Clamps

First off, let’s discuss some rules/tips for clamping.

1.  Don’t put a clamp on someone you’ve never felt yourself.  Like anything that could be painful, it’s important for you to know what it feels like too.

2.  To see how a clamp would feel on more… delicate bits when you’re not able to stick them on those bits (i.e. you’re in a sex store) try them on the webbing between your thumb and index finger.  It’s a sensitive spot and is similar enough to nekkid-y parts for you to get a good idea what it will feel like.

3.  Don’t clamp something for more than 30 minutes because longer than that may lead to some nerve damage.  I know that sounds scary, but it needn’t be.  In comparison, there’s the rule of “don’t walk in front of a moving vehicle when crossing the road” and we cross roads all the time.  So please, feel free to explore clamping, just glance at a clock now and then!
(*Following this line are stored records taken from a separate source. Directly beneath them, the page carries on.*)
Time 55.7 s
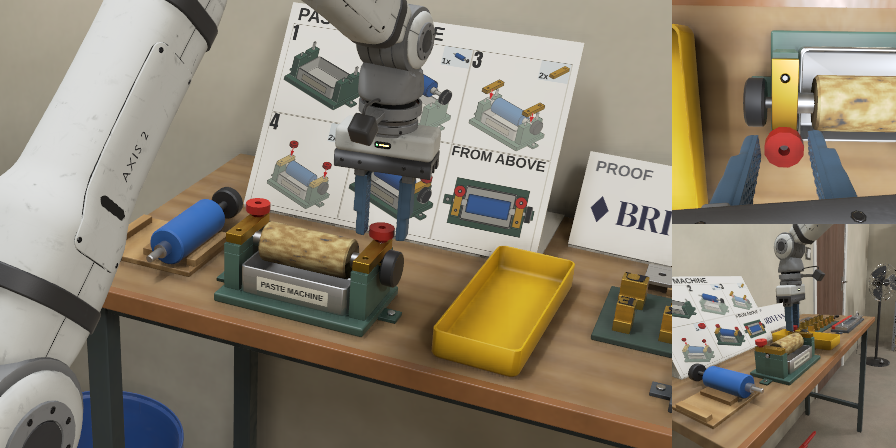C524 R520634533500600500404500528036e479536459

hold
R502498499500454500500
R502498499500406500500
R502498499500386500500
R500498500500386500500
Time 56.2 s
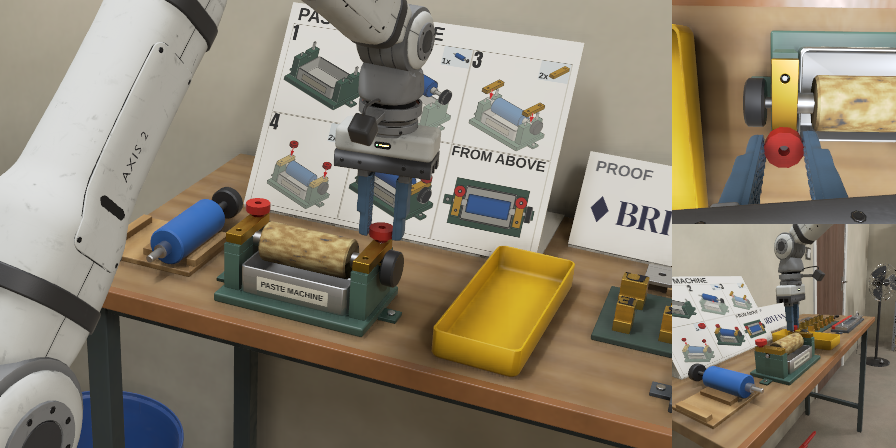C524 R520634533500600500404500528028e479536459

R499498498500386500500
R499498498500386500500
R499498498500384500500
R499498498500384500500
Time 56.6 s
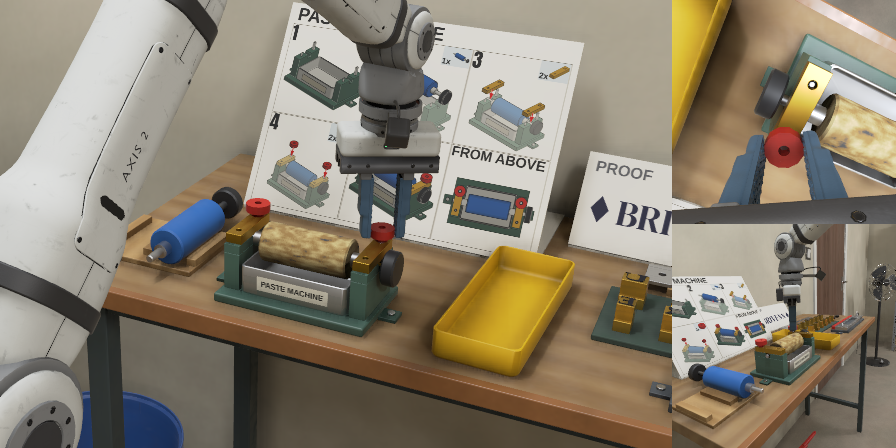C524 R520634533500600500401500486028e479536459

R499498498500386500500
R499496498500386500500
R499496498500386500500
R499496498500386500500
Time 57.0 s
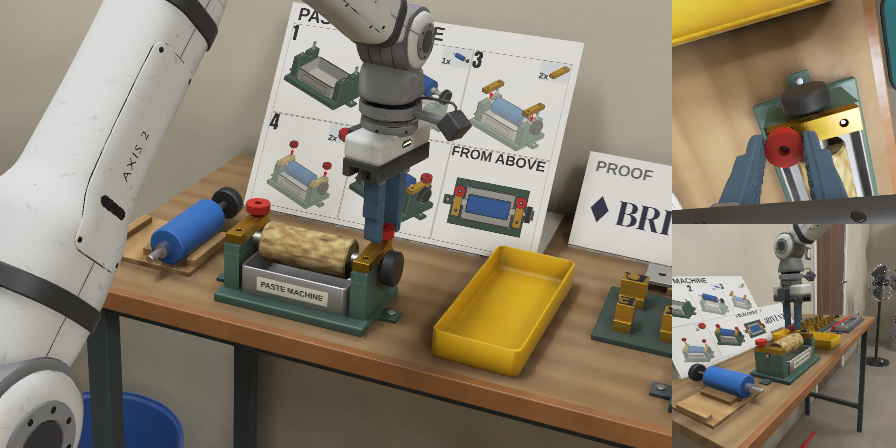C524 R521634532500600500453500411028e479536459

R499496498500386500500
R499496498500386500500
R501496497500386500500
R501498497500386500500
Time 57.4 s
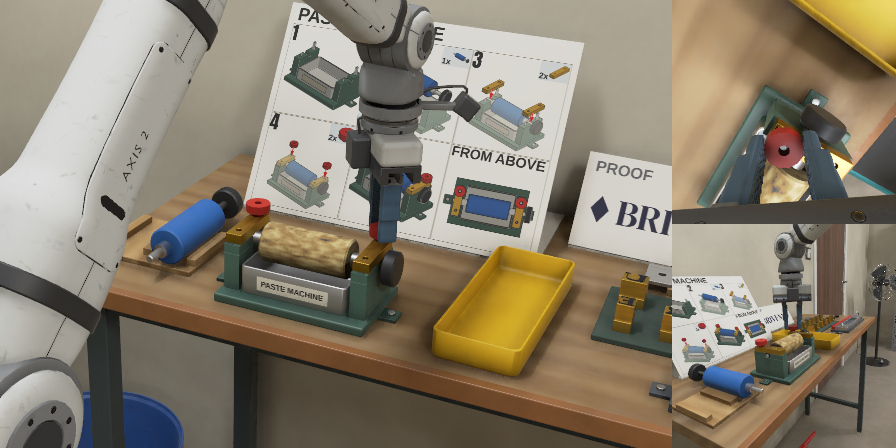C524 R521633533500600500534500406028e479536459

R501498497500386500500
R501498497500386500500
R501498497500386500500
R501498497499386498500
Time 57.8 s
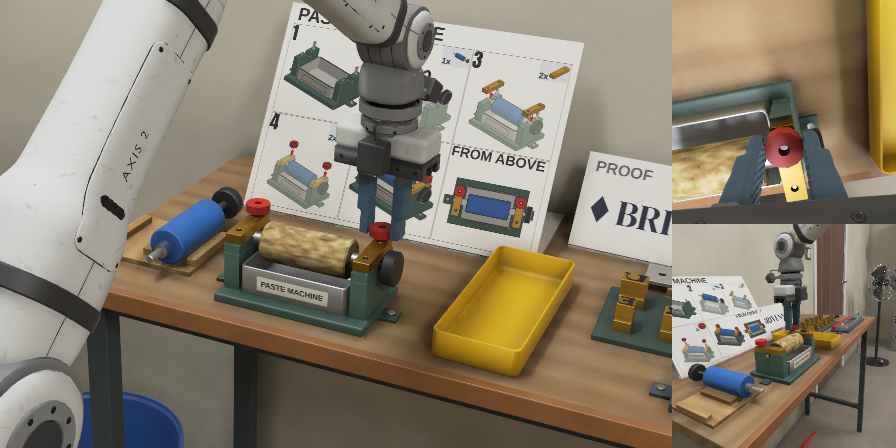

4.  Treat clamps as you would any other sex toy.  It’s completely possible to get body fluids on them (and therefore STIs) so follow your same rules you have for other toys on who gets to use them and under what conditions.

And now, onto the clamps!

Tweezer Clamps

Long and thin, these are not for a beginner clamper.  The smaller the surface area of the clamp, the more pressure is going to be exerted on the area being clamped.  That’s science, man.  These are for an intense, focused clamping.  They can have the tension adjusted by moving a small ring up and down the shafts of the clamp – it looks super cool! – but it’s a pretty intense sensation even at its lowest tension, so consider yourself warned/informed!

Alligator Clamps

This is a rather familiar looking clamp to most people I would think.  It’s a clamp with some rubber bits and a turn-screw on the top to adjust.  It’s pretty basic.  You can take the rubber tips off for a more intense clamping – some may even have little jagged teeth, if you’re into it.  Most other clamps discussed here are some kind of variation on the alligator clamp.
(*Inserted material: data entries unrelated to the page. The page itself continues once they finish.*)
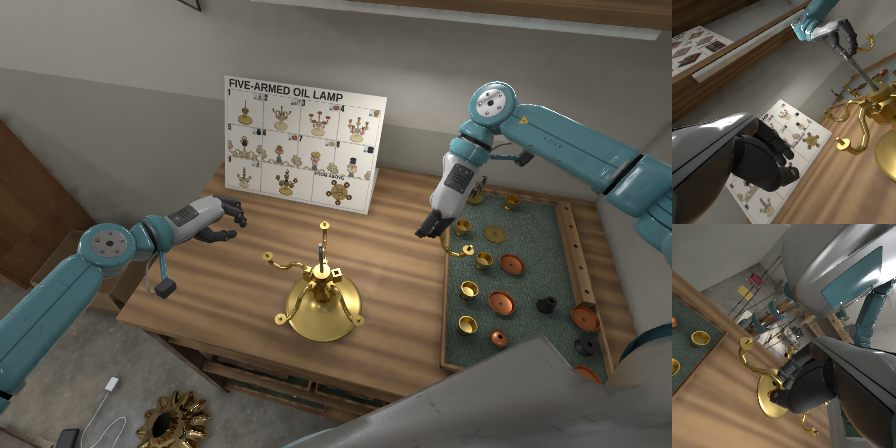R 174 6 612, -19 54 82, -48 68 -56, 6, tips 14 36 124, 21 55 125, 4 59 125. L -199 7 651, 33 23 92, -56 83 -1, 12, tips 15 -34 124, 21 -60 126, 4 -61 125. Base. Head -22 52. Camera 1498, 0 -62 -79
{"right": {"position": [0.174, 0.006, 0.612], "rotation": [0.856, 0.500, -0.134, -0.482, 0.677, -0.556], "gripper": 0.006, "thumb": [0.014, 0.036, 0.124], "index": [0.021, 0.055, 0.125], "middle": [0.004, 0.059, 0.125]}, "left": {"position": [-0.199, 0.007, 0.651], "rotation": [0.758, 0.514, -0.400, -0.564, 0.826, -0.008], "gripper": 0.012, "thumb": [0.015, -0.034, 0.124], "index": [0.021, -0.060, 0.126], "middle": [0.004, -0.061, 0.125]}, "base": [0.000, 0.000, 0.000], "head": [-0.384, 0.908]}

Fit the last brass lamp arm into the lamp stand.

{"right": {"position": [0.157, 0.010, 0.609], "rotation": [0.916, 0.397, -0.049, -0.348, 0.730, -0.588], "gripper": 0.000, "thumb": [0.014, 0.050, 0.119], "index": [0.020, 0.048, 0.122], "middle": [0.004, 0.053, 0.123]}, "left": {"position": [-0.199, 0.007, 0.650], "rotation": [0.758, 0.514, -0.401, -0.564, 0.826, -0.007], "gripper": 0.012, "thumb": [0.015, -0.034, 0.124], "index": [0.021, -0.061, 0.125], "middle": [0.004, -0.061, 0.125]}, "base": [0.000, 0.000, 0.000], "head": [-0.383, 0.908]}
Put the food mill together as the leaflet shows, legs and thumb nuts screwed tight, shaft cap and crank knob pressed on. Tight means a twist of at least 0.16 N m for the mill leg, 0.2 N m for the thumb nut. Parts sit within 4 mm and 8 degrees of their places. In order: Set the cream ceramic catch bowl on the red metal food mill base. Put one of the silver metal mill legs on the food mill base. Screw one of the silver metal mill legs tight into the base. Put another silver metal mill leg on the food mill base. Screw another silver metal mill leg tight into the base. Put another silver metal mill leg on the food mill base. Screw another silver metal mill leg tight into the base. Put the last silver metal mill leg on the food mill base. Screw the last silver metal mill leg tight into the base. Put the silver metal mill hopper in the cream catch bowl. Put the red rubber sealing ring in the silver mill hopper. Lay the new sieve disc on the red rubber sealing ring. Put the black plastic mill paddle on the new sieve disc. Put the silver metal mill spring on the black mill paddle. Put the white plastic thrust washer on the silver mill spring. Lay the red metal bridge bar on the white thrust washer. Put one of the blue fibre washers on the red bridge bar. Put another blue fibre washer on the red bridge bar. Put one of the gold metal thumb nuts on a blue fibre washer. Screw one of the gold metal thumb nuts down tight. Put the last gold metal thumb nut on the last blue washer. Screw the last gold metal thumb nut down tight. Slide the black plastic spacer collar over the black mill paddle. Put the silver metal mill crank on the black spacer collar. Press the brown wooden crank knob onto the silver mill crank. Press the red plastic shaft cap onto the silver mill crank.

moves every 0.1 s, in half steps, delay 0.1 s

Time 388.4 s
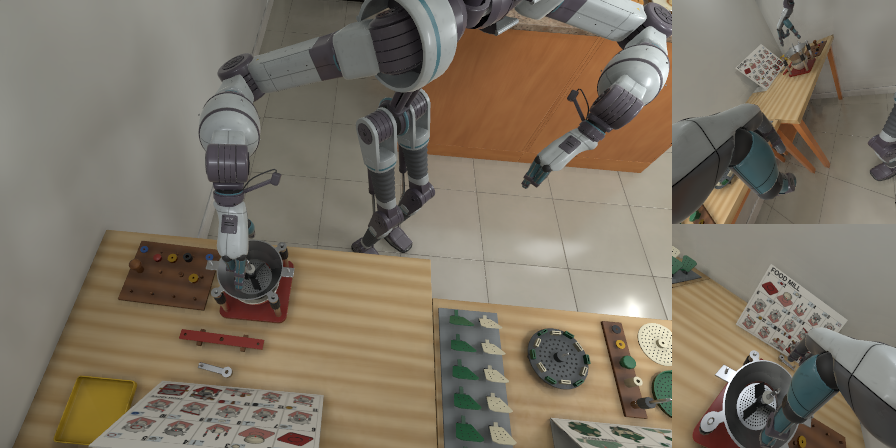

Clover-Leaf Clamps (sometimes just called “Clover Clamps”)

Talk about a clever design!  The hard you pull on these clamps, the harder they clamp down.  These are great if you’re planning on attaching weights to your clamps, since they’re much less likely to slip than other designs.

Vibrating Clamps

Holy gimmick-toy, Batman!  The clamps themselves seem fine, but those vibes probably won’t last very long and you’ll be buying it over and over again.  Plus, you can just run a vibe over a regular clamp to get the same effect.  I just don’t think the vibe will translate very well throughout the metal clamp – this is one of those toys they make, hoping that people’s horniness will over-ride their ability to make smart sex purchases.  Prove them wrong, folks.

Clothespins

Ah, the DIY kind of clamp.  Cheap, and disposable, these are great for when/if you want to do tons of clamps at once.  Dollar stores are super for cheap, inventive sex toys, and inexpensive clothespins are one of the best deals around.  These are also great if you want to clamp someone without using your own – you can just chuck them.  They’re wood, they’ll degrade (well, except for the metal bits).  The downside to these is that they can’t be adjusted – they’re just one tension.  If you’re mechanically inclined, you can fiddle with the metal bit to change the tension, but it’s not as convenient as the turn screws on the other clamps.  Ah well, no toy is ever perfect!